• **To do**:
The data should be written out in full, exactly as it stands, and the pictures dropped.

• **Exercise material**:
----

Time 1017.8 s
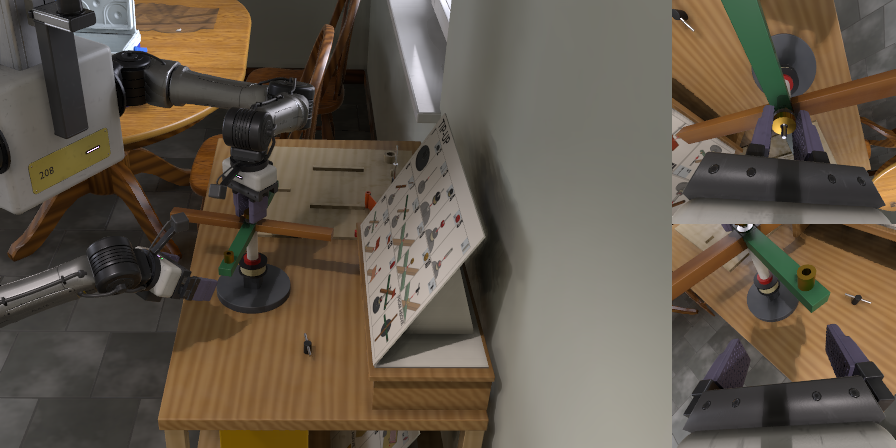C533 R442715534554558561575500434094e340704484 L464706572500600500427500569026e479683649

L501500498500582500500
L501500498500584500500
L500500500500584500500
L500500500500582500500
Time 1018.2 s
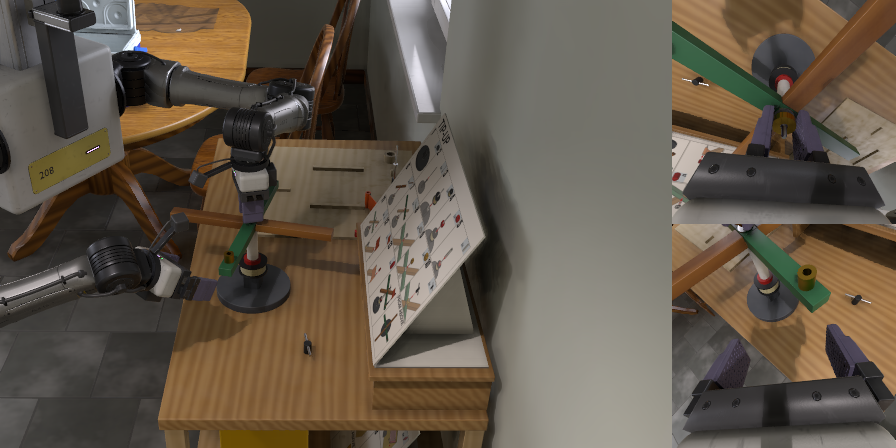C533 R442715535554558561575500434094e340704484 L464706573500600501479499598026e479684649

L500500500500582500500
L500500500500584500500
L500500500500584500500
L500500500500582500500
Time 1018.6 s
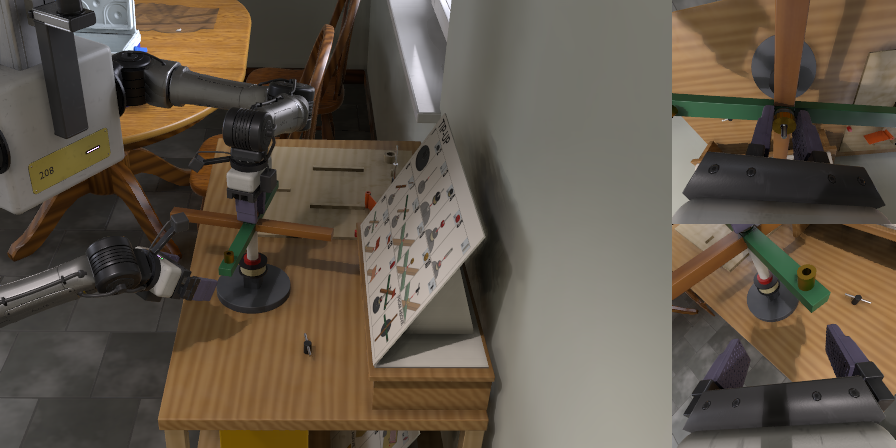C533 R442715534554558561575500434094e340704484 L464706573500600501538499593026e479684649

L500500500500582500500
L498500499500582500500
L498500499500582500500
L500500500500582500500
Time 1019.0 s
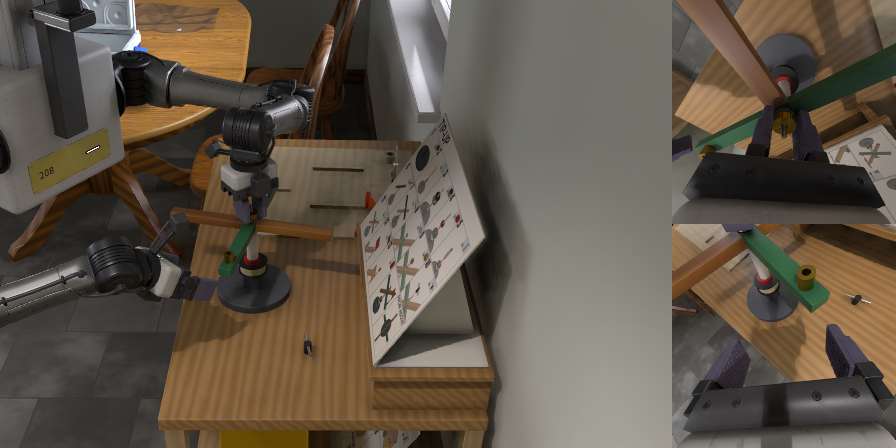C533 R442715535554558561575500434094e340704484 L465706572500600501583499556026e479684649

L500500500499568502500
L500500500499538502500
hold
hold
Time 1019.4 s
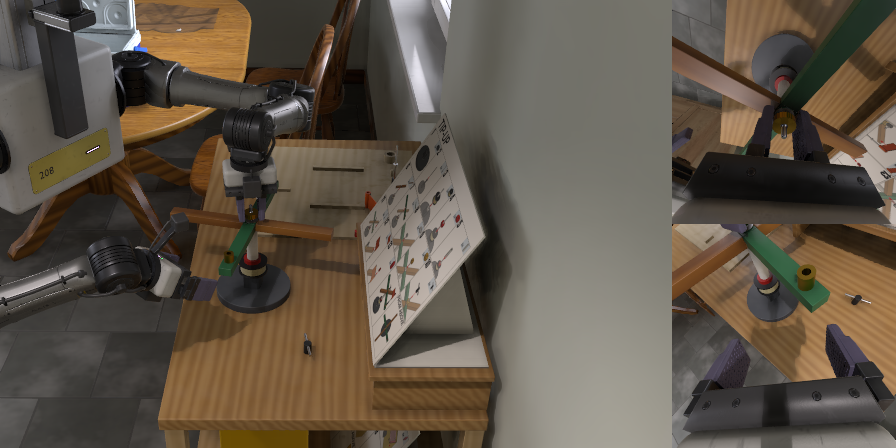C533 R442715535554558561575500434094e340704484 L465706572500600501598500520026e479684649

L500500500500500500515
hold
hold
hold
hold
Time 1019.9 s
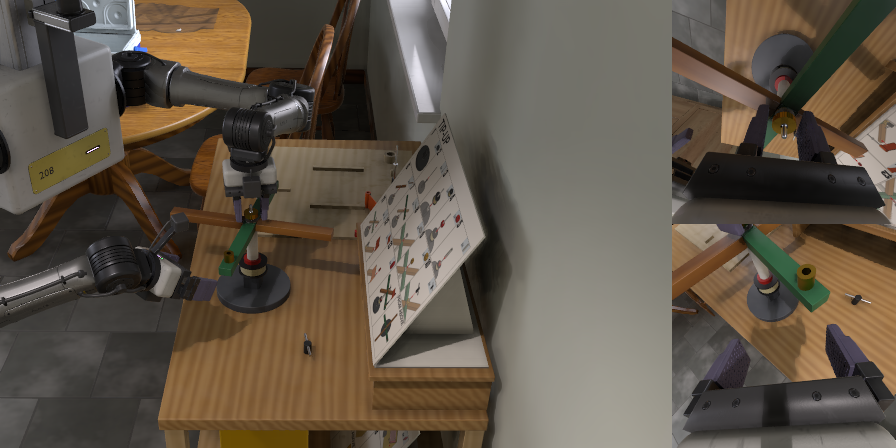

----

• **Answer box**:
Time 1017.8 s
C533 R442715534554558561575500434094e340704484 L464706572500600500427500569026e479683649

L501500498500582500500
L501500498500584500500
L500500500500584500500
L500500500500582500500
Time 1018.2 s
C533 R442715535554558561575500434094e340704484 L464706573500600501479499598026e479684649

L500500500500582500500
L500500500500584500500
L500500500500584500500
L500500500500582500500
Time 1018.6 s
C533 R442715534554558561575500434094e340704484 L464706573500600501538499593026e479684649

L500500500500582500500
L498500499500582500500
L498500499500582500500
L500500500500582500500
Time 1019.0 s
C533 R442715535554558561575500434094e340704484 L465706572500600501583499556026e479684649

L500500500499568502500
L500500500499538502500
hold
hold
Time 1019.4 s
C533 R442715535554558561575500434094e340704484 L465706572500600501598500520026e479684649

L500500500500500500515
hold
hold
hold
hold
Time 1019.9 s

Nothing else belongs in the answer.